D’autres entreprises industrielles ont été reprises par divers opérateurs internationaux, comme l’exploitation d’une carrière de marbre à Oran, en partenariat avec l’entreprise nationale Enamarbre, ou encore la société Asmidal (production de fertilisants), deux câbleries de 700 employés chacune et 27 briqueteries publiques, sur un total de 45. Mais dans un pays où l’industrie perd graduellement de sa compétitivité, les investisseurs étrangers misent beaucoup sur les services. Le secteur financier est le plus suivi, avec la privatisation longtemps attendue, maintes fois tentée, du Crédit populaire d’Algérie (CPA). Selon la banque Rothschild, qui agit comme conseil sur ce projet, l’appel d’offres qui sera lancé en septembre prochain devrait prévoir une part majoritaire du capital pour le repreneur. Pour beaucoup d’observateurs, cette première privatisation constitue le test par excellence de la volonté politique ou non de réformer le paysage bancaire en profondeur.
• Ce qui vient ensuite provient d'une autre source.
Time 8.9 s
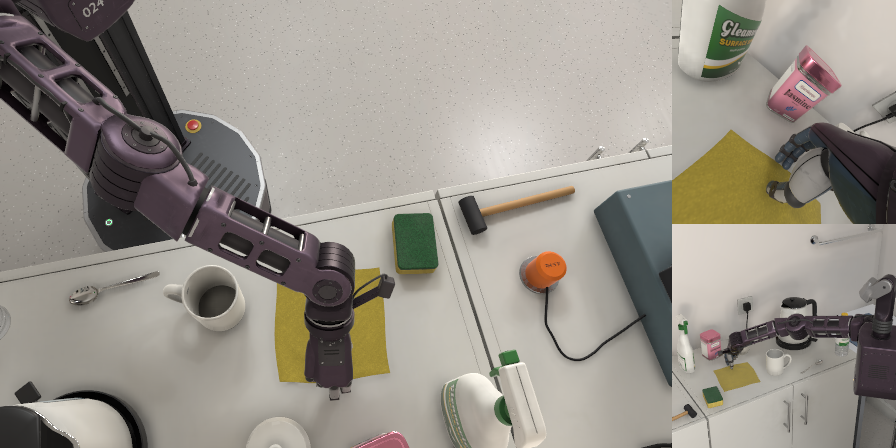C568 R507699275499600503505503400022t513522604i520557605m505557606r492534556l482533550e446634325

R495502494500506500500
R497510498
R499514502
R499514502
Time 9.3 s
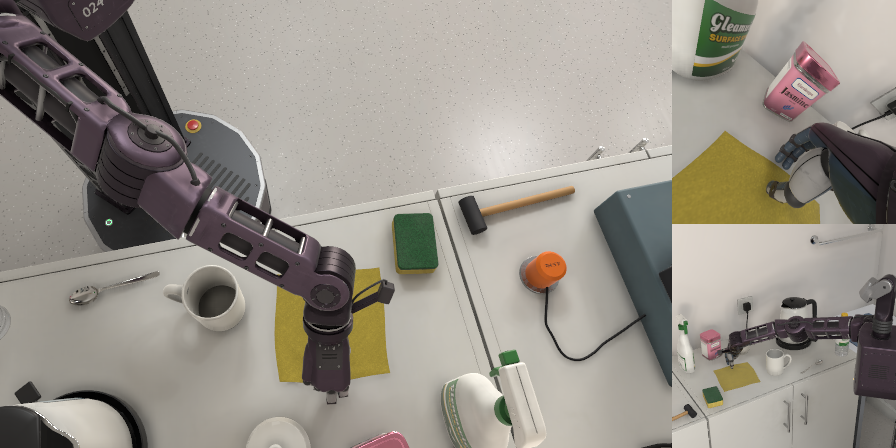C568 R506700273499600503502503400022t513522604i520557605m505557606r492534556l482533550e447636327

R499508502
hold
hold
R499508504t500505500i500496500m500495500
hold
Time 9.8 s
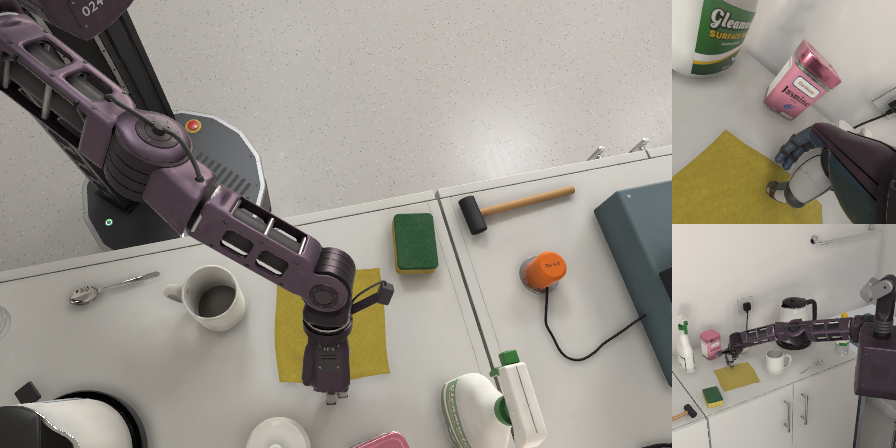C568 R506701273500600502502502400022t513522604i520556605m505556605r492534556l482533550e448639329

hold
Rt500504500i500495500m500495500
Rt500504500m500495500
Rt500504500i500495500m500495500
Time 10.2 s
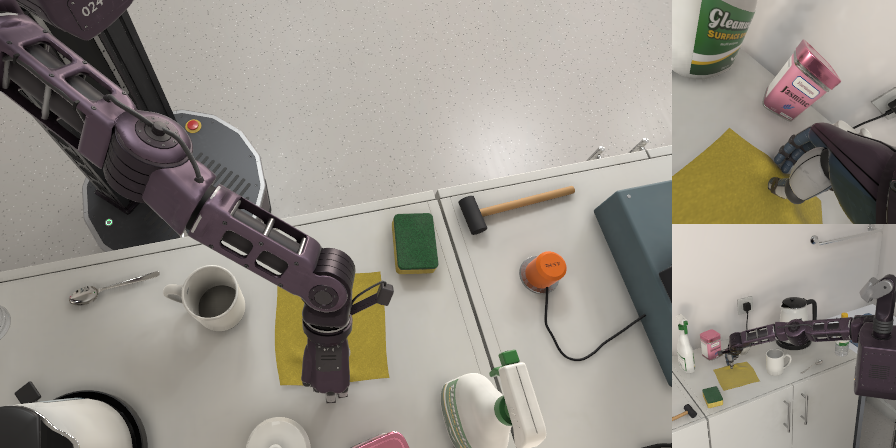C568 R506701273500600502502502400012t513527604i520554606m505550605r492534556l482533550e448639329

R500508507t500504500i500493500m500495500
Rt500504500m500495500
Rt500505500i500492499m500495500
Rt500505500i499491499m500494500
Conscients que l’heureux élu dirigera la première banque du pays – elle dispose d’un réseau de plus de 125 agences – et la mieux gérée, les candidats se bousculent au portillon : les français BNP Paribas, Société générale et Crédit agricole, mais aussi l’américain Citibank, pour ne citer qu’eux, sont sur les rangs. Cette importante étape une fois franchie, la Banque de développement local (BDL) sera mise en vente. Comme le CPA, elle a bénéficié d’un assainissement financier. Ensemble, ces deux banques représentent près de 30 % du marché. Leur privatisation devrait créer un effet d’entraînement sur les autres établissements et les inciter à se mettre à niveau. Dans un autre domaine, l’ouverture du capital d’Algérie Télécom suscite la convoitise des plus grands groupes étrangers (voir pp. 64-65). L’opération a été confiée à la banque d’affaires espagnole Santander, et le dossier, selon les autorités, est en bonne voie.
Tout est privatisable en Algérie, insistent-elles. Mais plus les entreprises sont petites, plus les contraintes sont nombreuses. Et plus grande devra être la confiance du repreneur dans la vitalité de l’économie algérienne ! Car l’information financière fiable demeure une denrée rare, les bilans et les comptes de résultats n’étant généralement pas publiés. Les intéressés sont donc obligés de réaliser leurs propres audits sur la société cible, le plus souvent avec l’aide de cabinets d’experts internationaux. L’ouverture des plis fait parfois apparaître des offres farfelues d’acteurs non spécialisés ou sans solidité financière. Certains professionnels y voient une manière de faire monter les enchères
Reste à savoir ce qu’il va advenir de la compagnie pétrolière Sonatrach. L’État, qui a ouvert le secteur à de nouveaux acteurs par sa loi sur les hydrocarbures, ne voit pas vraiment l’intérêt à privatiser la première entreprise d’Afrique, qui actuellement engrange des bénéfices records. On peut le comprendre.